Damian lit another cigarette and leaned back, watching. Waiting. The minutes bled together until the cigarette was nothing but a stub burning his fingers. He didn’t feel it. His gaze never left her window.

And then—she appeared.

Bare legs, oversized shirt hanging loose on her frame, hair a dark tangle spilling around her face. She moved through the room with an exhausted grace, bending to feed the mutts that bounded at her feet. She laughed, the sound muffled but sharp enough to cut through the walls and into him.

Damian’s hand clenched around the steering wheel. It was too human, that laugh. Too raw. Too real. He had no business wanting to hear it again.

Then her hand brushed the curtain aside, and her gaze lifted.

Straight to him.

The world narrowed to a thread.

She froze. So did he. A heartbeat, a breath, an eternity where neither of them looked away.

The cigarette burned down to ash in his hand. He should’ve left, should’ve disappeared into the night like smoke. Instead, the door of his car clicked open.

The air outside was sharp and cold as he crossed the street, boots heavy on the cracked pavement. Each step echoed like a warning, but he didn’t stop. By the time he reached her door, it was already opening.

Aria stood there, eyes wide, lips parted, breath shallow. She didn’t scream. Didn’t slam the door. She just stared at him like she had on stage—reckless, daring, alive.

“Why are you here?” Her voice was low, rough around the edges.

Damian stepped closer, filling her doorway, his shadow swallowing hers. He braced one hand against the frame beside her head, caging her in.

“Because you wanted me to be.”

Her chest rose sharply, the thin cotton of her shirt straining with each breath. “You don’t know what I want.”

His eyes dropped to her mouth, lingered, then dragged back up. “Don’t I?”

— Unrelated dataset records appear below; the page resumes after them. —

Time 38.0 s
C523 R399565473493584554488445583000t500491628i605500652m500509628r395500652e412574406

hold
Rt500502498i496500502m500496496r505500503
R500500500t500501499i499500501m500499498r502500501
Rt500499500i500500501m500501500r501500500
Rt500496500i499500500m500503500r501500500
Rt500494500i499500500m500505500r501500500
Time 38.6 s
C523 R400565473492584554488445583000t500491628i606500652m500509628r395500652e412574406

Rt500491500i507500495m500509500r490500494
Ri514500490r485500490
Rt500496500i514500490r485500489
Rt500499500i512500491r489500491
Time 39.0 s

The heat between them was suffocating. He could smell her skin, sweet with sweat and something darker. He leaned closer, his lips brushing the shell of her ear as his voice dropped to gravel.

“You think you can touch me in front of everyone and walk away untouched?”

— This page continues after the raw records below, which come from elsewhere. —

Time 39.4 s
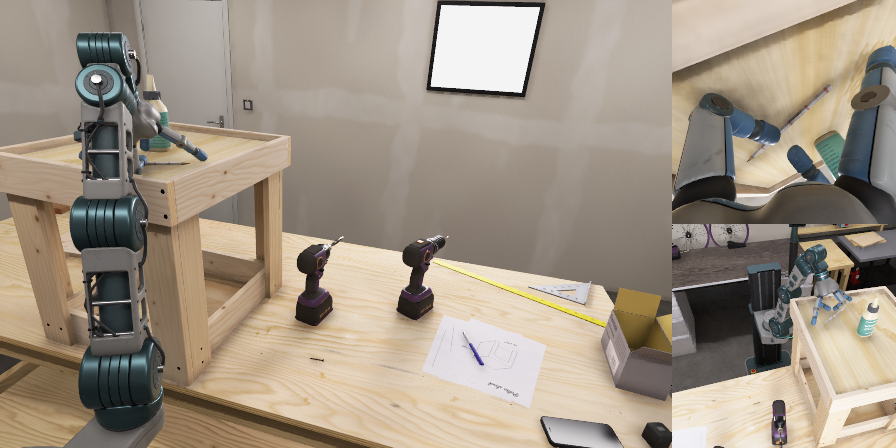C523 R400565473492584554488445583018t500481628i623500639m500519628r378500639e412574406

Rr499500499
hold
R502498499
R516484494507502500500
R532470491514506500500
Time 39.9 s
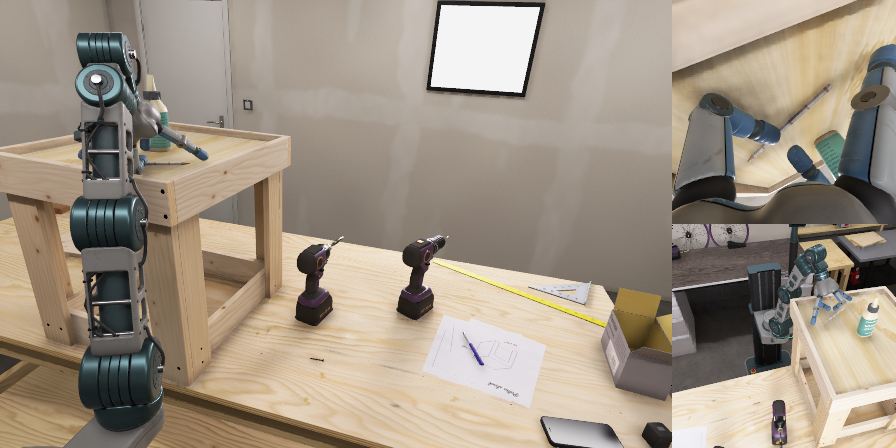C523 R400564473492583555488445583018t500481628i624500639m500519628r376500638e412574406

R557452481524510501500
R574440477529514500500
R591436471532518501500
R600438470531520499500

Her hand trembled against the doorframe, but she didn’t pull back. Her chin lifted instead, defiant. “Maybe I wanted to see what would happen.”

A dark laugh rumbled from his chest. He pressed in, his body nearly flush with hers, the door clicking shut behind them. His hand slid from the frame down to her hip, fingers digging into soft flesh hard enough to make her gasp.

“You’re playing with fire, sweetheart.”

Her pulse hammered at her throat, visible in the low light. “Then burn me.”

The words hit him like gasoline to flame. His body surged forward, pressing her against the wall just inside her apartment. His mouth hovered a breath away from hers, his hand gripping her hip, his thigh pinning her legs apart.

Every cell in his body screamed to take her, to silence her mouth with his, to make good on every violent, hungry thought he’d had since the moment she first crossed his path.

But Damian Moretti was nothing if not controlled.

He forced himself back, jaw clenched so tight it hurt. His hand lingered at her hip for one last second before it dropped away.

“Not tonight.” His voice was jagged, torn from restraint. “You’re not ready.”

Her eyes widened, a flicker of hurt, confusion, maybe relief flashing in their depths. Before she could speak, he turned toward the door.

He paused, glancing back just once, his smirk dark and lethal. “But when you are… you won’t survive me.”

And then he was gone, swallowed by the night. Leaving her trembling in the doorway, her dogs barking in the background, her body still pressed to the wall like his touch branded her there.